Ghost Image Support
I have not cut a new version yet but main now includes image descriptions with the prompt using the --image flag.

Adding image support was pretty straight forward.
Add the flags.
&cli.StringFlag{
Name: "vision-model",
Usage: "LLM to use for analyzing images",
Value: "qwen2.5vl:7b",
Sources: cli.NewValueSourceChain(toml.TOML("vision.model", configFile)),
OnlyOnce: true,
},
&cli.StringFlag{
Name: "vision-system",
Usage: "the system prompt to override the vision model",
Value: "",
Sources: cli.NewValueSourceChain(toml.TOML("vision.system_prompt", configFile)),
OnlyOnce: true,
},
&cli.StringFlag{
Name: "vision-prompt",
Usage: "the prompt to send for image analysis",
Value: "Analyze the attached image(s) and produce a Markdown report containing a description of each image.",
Sources: cli.NewValueSourceChain(toml.TOML("vision.prompt", configFile)),
OnlyOnce: true,
},
&cli.StringSliceFlag{
Name: "image",
Usage: "path to an image (can be used multiple times)",
},
Add the images property to the generate request and making sure it is passed to the API. All code not shown.
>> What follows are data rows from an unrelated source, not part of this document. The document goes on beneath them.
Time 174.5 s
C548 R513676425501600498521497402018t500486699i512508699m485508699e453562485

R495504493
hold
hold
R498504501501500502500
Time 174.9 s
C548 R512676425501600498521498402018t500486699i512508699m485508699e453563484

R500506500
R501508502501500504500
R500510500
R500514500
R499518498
type generateRequest struct {
Model string `json:"model"` // The model name
Stream bool `json:"stream"` // If false the response is returned as a single object
SystemPrompt string `json:"system"` // System message to override what is in the model file
Prompt string `json:"prompt"` // The prompt to generate a response for
Images []string `json:"images,omitempty"` // A list of base64 encoded images
}
Encode the images.
func encodeImages(paths []string) ([]string, error) {
if len(paths) == 0 {
return []string{}, nil
}
encoded := make([]string, 0, len(paths))
for _, path := range paths {
imageBytes, err := os.ReadFile(path)
if err != nil {
return nil, fmt.Errorf("%w: failed to read image %s: %w", ErrInput, path, err)
}
encodedImage := base64.StdEncoding.EncodeToString(imageBytes)
encoded = append(encoded, encodedImage)
}
return encoded, nil
}
Then send a generate request for image descriptions if any are passed and append the results to the prompt.
func generate(ctx context.Context, prompt string, images []string, config config,
llmClient llm.LLMClient) (string, error) {
// If images, send a request to analyze them and add the response to the prompt.
if len(images) > 0 {
response, err := llmClient.Generate(ctx, config.visionSystemPrompt, config.visionPrompt, images)
if err != nil {
return "", err
}
prompt = fmt.Sprintf("%s\n\n%s", prompt, response)
}
// Send the main request.
response, err := llmClient.Generate(ctx, config.systemPrompt, prompt, nil)
if err != nil {
return "", err
}
return response, nil
}
Where I messed up here was getting to into refactoring which should have been done in separate PRs. I plan on being better about this going forward, both for my own sanity and better release notes.
From here I still need to add the image support to the health command and finish the refactoring I wanted to do. This will most likely end in a v3.0.0 release as I am planning to take a look at the config and flag structure to make the language feel more natural.